The first law in a system
Let's say we have a system: some object or set of objects, with no matter entering or leaving the system during the period of time we're interested in. Examples include: a ball flying through the air; a tank full of fish; the whole Earth.
If our system is smaller than the whole universe, then the energy of the system is not necessarily conserved! Energy might enter or leave the system, or both (even if matter doesn't!). But what we know about conservation of energy tells us that this energy doesn't just appear out of nowhere or disappear to nowhere; it has to come from or go to somewhere else. This is the basic idea of the First Law of Thermodynamics. There are many different ways of stating this law, but one way is:
(1) The change in the total energy of a system is equal to the net input (= input minus output) of energy into the system.
This includes all forms of energy, both macroscopic and microscopic.
Energy of a system
In our Newtonian framework of macroscopic objects we identified the sum of two kinds of energy as mechanical energy: the (coherent) kinetic energy (KE) of motion of the object and its potential energy (PE) arising from interactions with other objects. The coherent kinetic energy is associated with an accompanying momentum -- the KE is ½mv2 (as a vector). Although the potential energy may be associated with objects outside our system (such as the earth), if those objects are fixed and carry no KE themselves, we may treat the PE as belonging to our system.

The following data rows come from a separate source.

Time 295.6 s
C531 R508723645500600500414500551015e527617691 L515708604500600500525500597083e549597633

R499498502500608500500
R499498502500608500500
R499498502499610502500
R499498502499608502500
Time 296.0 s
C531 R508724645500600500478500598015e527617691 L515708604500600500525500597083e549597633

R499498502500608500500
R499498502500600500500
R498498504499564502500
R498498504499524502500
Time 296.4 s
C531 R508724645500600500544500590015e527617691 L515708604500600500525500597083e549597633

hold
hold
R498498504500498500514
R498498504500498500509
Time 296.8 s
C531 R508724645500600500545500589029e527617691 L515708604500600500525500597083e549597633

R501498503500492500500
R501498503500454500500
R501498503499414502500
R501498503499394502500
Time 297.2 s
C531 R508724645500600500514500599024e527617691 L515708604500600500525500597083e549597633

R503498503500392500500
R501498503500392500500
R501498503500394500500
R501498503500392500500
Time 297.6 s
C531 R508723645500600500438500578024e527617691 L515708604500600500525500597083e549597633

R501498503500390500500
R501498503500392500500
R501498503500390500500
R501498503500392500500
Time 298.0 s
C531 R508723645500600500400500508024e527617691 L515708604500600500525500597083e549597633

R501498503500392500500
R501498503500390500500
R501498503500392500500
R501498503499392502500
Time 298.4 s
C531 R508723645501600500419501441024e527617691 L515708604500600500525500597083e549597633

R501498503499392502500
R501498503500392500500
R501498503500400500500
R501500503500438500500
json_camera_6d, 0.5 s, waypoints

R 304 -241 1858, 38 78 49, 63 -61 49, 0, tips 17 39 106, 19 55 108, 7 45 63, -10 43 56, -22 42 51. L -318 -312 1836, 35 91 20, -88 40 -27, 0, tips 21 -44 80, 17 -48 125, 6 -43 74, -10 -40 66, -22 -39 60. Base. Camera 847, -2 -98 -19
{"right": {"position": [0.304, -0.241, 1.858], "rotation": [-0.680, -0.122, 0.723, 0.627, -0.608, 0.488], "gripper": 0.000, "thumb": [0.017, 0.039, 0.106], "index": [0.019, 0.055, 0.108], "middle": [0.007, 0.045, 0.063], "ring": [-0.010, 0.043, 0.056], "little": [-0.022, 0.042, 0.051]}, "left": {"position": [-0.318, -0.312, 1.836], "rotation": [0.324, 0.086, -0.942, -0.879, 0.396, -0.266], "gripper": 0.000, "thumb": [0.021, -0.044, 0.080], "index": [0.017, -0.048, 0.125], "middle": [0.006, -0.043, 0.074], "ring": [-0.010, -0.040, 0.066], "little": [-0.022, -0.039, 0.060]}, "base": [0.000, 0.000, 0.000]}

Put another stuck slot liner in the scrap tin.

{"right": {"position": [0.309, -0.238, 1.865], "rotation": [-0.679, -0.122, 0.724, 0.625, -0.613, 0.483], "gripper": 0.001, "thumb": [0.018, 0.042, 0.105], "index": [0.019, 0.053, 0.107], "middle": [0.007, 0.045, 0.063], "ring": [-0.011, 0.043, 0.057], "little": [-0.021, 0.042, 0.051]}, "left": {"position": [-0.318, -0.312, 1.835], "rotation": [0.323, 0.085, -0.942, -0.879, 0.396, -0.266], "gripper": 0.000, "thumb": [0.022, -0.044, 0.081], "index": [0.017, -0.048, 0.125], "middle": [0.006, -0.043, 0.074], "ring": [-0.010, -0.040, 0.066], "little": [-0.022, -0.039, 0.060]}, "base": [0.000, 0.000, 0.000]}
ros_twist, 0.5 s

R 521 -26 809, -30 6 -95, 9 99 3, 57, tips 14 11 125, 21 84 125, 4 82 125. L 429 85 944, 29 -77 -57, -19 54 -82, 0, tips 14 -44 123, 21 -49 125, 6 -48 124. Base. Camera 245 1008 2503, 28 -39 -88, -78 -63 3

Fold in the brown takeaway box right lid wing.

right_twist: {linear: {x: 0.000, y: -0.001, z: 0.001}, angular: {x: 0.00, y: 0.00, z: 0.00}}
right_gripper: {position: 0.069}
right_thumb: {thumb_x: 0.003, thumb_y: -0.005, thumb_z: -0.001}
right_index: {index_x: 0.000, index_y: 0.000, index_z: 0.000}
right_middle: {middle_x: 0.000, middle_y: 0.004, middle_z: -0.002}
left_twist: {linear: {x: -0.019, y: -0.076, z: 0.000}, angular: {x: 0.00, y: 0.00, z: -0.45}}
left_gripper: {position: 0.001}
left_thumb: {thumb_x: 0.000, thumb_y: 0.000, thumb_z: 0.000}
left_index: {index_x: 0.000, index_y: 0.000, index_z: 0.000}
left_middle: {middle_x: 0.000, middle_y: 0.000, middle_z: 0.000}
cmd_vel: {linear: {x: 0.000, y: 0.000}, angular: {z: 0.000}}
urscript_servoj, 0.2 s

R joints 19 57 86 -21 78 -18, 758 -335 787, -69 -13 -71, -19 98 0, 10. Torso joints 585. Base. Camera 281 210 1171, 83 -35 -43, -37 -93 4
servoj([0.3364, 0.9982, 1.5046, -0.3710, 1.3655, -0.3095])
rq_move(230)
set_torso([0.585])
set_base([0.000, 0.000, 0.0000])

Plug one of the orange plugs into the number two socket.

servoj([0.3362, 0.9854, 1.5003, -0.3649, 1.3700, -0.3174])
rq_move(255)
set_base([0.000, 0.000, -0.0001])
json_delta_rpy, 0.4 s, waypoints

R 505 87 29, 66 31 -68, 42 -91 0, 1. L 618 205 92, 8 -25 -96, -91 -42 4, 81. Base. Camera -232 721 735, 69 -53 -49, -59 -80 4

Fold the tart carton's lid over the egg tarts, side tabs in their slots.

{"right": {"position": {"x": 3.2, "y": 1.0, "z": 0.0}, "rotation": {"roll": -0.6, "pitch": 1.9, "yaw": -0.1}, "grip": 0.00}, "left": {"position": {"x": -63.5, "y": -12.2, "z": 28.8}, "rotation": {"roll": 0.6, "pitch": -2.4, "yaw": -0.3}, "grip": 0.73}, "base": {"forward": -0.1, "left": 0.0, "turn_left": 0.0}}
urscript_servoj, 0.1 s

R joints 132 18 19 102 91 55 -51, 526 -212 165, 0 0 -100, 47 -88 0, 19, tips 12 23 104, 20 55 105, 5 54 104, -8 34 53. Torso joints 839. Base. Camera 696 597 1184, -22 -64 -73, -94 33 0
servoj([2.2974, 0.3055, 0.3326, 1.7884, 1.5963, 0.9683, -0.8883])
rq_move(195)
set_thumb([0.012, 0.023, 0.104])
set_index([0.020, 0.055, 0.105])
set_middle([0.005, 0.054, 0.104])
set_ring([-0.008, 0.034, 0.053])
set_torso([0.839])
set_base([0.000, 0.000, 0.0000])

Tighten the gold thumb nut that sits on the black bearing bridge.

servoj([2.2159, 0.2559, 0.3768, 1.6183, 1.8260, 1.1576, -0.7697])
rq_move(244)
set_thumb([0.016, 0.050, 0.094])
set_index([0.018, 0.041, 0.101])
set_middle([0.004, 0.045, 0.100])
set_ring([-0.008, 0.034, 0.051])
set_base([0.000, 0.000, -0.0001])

The objects in our system also have a thermal energy due to the incoherent kinetic (and potential) energies associated with the motion of their molecules, and the chemical energy associated with the binding of atoms into molecules. We will write the total result of these internal energies as Uinternal. With this, the total energy of our system can be written
E = KE + PE + Uinternal
You may already have noticed that we are using the symbol "U" for both the potential energy of the macroscopic object and the thermal energy. This is not a problem if we always put the appropriate subscript on the U -- gravity, electric, spring, or thermal. But there are two problems. First, the internal energy of the object is not just a potential energy -- it is part KE as well. Second, when we are just talking about thermodynamic systems that do not move as a whole (have no momentum), the subscript "internal" is often dropped. This doesn't matter if you are working in chemistry and are not going to create momentum; but if you are calculating how your internal energy transforms via chemical reactions in order to help you climb a tree, then both kinds of "U" will be involved. Be careful!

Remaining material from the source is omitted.